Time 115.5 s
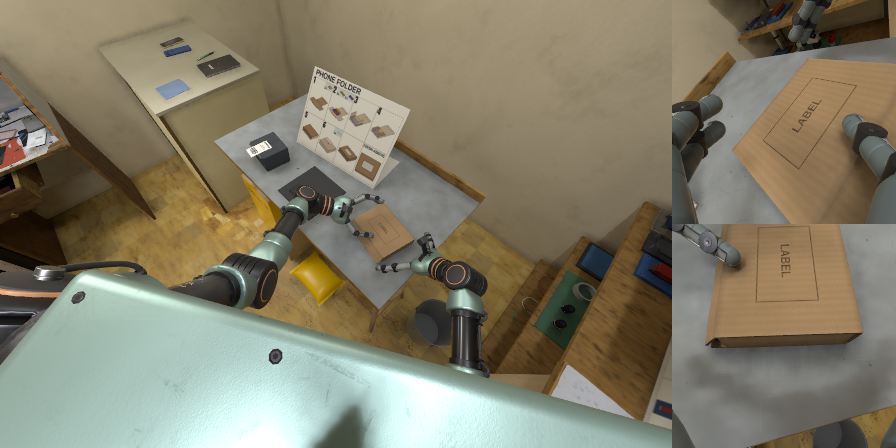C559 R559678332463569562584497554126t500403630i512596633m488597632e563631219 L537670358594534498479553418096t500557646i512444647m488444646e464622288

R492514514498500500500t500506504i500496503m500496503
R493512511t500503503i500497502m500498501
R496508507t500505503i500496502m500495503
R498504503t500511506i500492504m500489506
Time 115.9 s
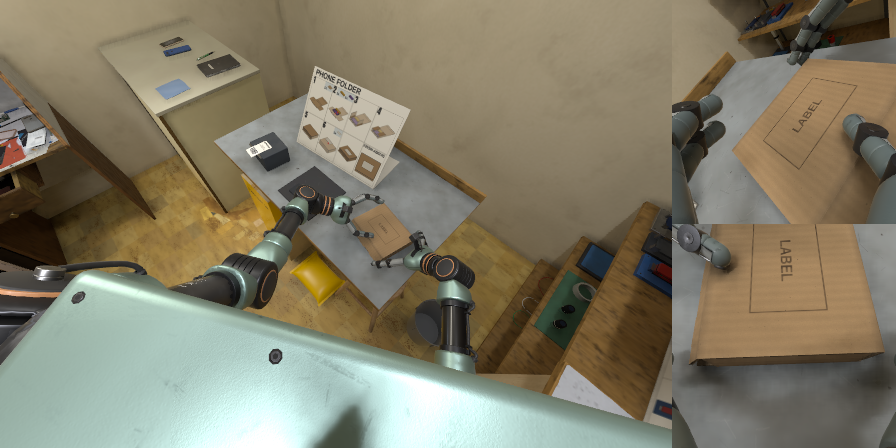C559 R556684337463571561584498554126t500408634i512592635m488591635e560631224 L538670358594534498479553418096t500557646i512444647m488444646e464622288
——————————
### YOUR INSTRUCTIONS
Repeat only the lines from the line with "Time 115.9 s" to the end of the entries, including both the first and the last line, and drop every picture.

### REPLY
Time 115.9 s
C559 R556684337463571561584498554126t500408634i512592635m488591635e560631224 L538670358594534498479553418096t500557646i512444647m488444646e464622288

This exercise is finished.